Let's Talk Games

Changing the First Person Shooter

I love First Person Shooters.

The immediacy of them, the way they can build tension and the ease of which I can lose myself in a new role as protector of the universe all manage to put a smile upon my lips.

If there’s any genre that truly captured my imagination, it’s the FPS genre.

But, that doesn’t mean I’m immune to their failings.

The genre that once felt so fresh and vibrant can easily feel tired and worn out these days. The well-travelled routes that have paved the way to former glories can often feel overused, populated now by mere mortals where once Gods walked.

I can remember in vital detail every aspect of the day I fired up Doom on my original Playstation. Who was there in my room, the posters on my walls, the magazines on the floor (all tasteful ones I hasten to add) and of course, the bewildered open mouthed awe that hung in the air. It was a great day and one that immediately cemented my love for this new way of playing.

Doom

But that was a long time ago. And now here we are in 2014 and I often ask how far we’ve actually come from that first foray into the underworlds of Doom?

Graphically of course we’ve made huge leaps. The AI also took a big step in the right direction when Master Chief and Halo entered the fray. But, how much else has changed?

HaloCombatEvolvedAnniversary6

The developers still pop a gun or blade into our hands and pit us against the minions of all kinds of evil. The storyline’s shift but the action by and large remains the same. As the sun began to set on our last generation of Xbox 360’s and PS3’s the whole FPS genre, for me at least, had become a mere shadow of its former self.

There were still some solid games landing, but at their core they remained worryingly familiar.

And so here’s my idea, and bear with me as it’s not a very good one and it’s still merely an acorn at present.
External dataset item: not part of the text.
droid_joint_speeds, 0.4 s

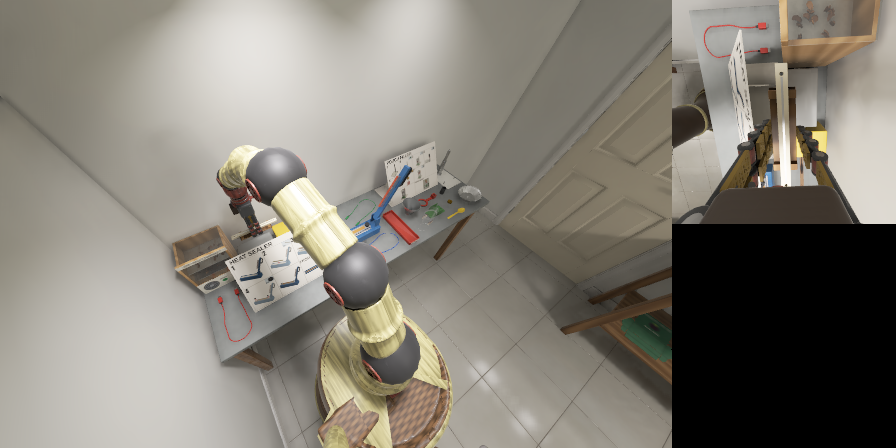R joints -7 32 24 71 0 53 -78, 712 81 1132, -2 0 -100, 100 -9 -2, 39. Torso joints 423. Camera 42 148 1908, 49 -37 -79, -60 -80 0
Take the first person game to different places.

It’s been done before of course. Mirror’s Edge, Outlast and Amnesia: The Dark Descent to name three. All games that moved the goalposts and changed the way we approached our first person experience. Flight rather than fight.

mirrorsedge_ss3

But alongside this, now that we have the all new powers of Xbox One and PS4 to play with, we can change further still.

It was while playing Outlast that I realised how incredible it could be to be placed in to a team of paranormal experts travelling the world’s most haunted locations in search of answers to one of life’s biggest questions, ‘Is there life after death?’.

A First-Person-Ghost Hunter.

Infra-red and night vision camcorders aplenty, sound recorders instead of shotguns, bumps in the night rather than bumps on the head, and immense tension, always go immense with the tension. I think it could be a winner.

Or take us gamers into a place where the game is all about characters and depth of story, a First-Person-Drama or First-Person-Thriller if you like. I’ve sat through, and thoroughly enjoyed many films that had little to no shooting in them at all but were instead built upon the firm foundations of drama and suspense. I would love to be put into the role of a character who finds themselves in the middle of a twisting and surprising plot where interaction with other characters is king and blowing their heads off is never even a consideration.

The sky’s the limit where the only boundaries are those of the developer’s imaginations. I believe there to be a whole universe of untapped, potentially great, games ideas out there that could give the First-Person genre the shot in the arm it so vitally needs.

amnesia-2

The FPS is still my favourite way to play, but if we could embrace a little more often the idea of dropping the ‘S’ from the genre I think the old worn routes could once again become an off the beaten track haven for gamers wanting something more from their games.

What do you think?

Are you still happy with the FPS genre as a whole or do you have different ideas of where it could go?